There are those who would say that some of the courses mentioned have greens that are too smooth and lawn-like. They would rather sing the praises of those that are just a little barer, harder, and more exacting, such as are to be found at St. Andrews or Hoylake. Neither of these two would probably be acclaimed by a popular vote for the reason that they have not that look of sleek perfection which is given to some others. Yet the Hoylake greens must have been wonderfully true during the last Amateur Championship, or no man could have continued to hole long puts as Mr. Aylmer did during round after round until he met his Waterloo in the final match.

As to the precise qualities that go to make an ideal green there must be many differences of opinion, but it may be safely laid down that they can hardly be too true and that they can very easily be too flat. There can be nothing more entirely depressing than a green like a billiard table, unless it be one of those which consist of one big slope, unbroken by the slightest vestige of a plain or a valley. For purposes of holing out, naturally a somewhat elastic term, a reasonable degree of flatness is desirable, but approach putting over a green laid, with a spirit level is the dreariest work. Whether the greens of St. Anne's are too flat or those of Sunningdale too mountainous is a point that must be left to individual fancy. There remain the questions of size and pace. As to the former there are very great contrasts to be found among the very best of courses. The greens at Bye and Prestwick, for instance, are mere cottage grass-plots compared with the rolling prairies of Sandwich.

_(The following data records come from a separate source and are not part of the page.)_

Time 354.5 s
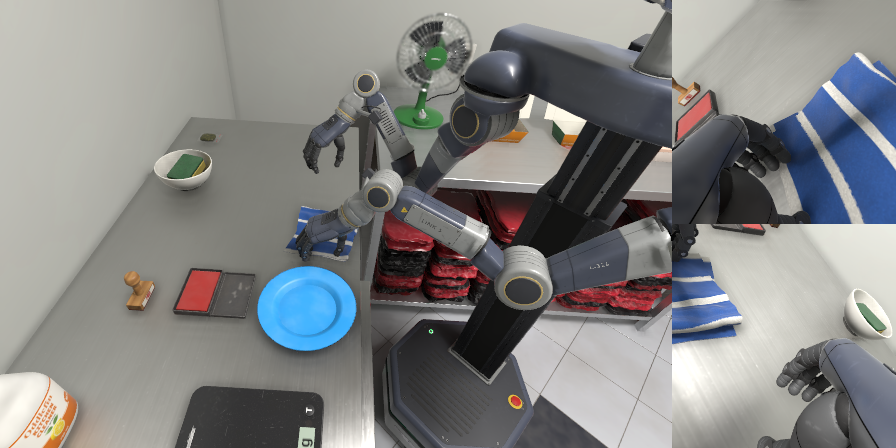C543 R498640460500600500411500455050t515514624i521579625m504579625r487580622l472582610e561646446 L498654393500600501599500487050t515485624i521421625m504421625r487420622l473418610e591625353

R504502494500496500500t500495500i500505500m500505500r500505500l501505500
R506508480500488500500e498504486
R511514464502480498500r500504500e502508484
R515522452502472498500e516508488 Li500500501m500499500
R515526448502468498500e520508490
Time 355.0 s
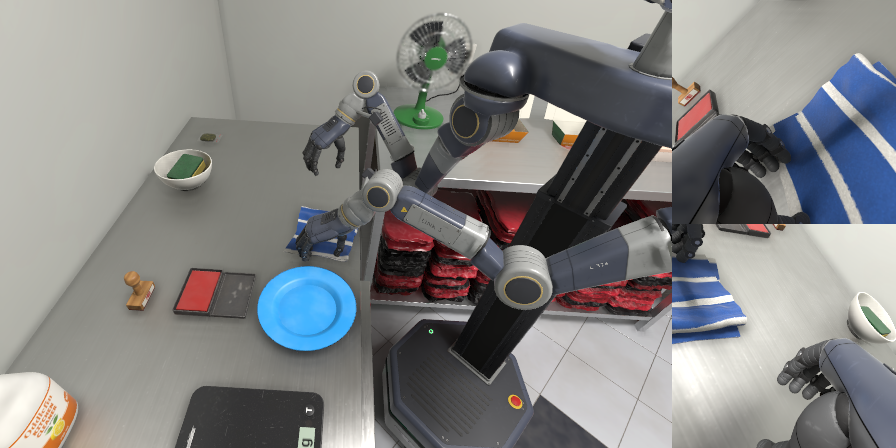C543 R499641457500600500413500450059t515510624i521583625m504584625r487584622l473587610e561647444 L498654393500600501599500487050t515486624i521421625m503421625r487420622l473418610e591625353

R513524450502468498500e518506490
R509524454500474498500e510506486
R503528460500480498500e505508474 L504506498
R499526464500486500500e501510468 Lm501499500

The tendency to-day is perhaps rather to restrict the putting area, and the huge greens that were once the pride of southern courses have been shorn of some of their glory since Mr. Low dubbed them "gardens of inaccuracy." The big greens, however, are condemned not because it is not delightful to put on them, but because they deal too kindly with the erratic approacher. It is possible to play a shot of a highly criminal degree of crookedness and yet attain to the confines of the green at the "Maiden" or "Hades" holes. Nevertheless, that very long stroke that one plays with the putter affords a sensation of the purest joy, which is not perceptibly diminished by the knowledge, communicated perhaps by an irascible opponent, that one ought instead to have been delving deep with the niblick."

Bob



Peter Pallotta

Re: Do straight holes need to be played straight ?
« Reply #9 on: November 24, 2017, 02:57:51 PM »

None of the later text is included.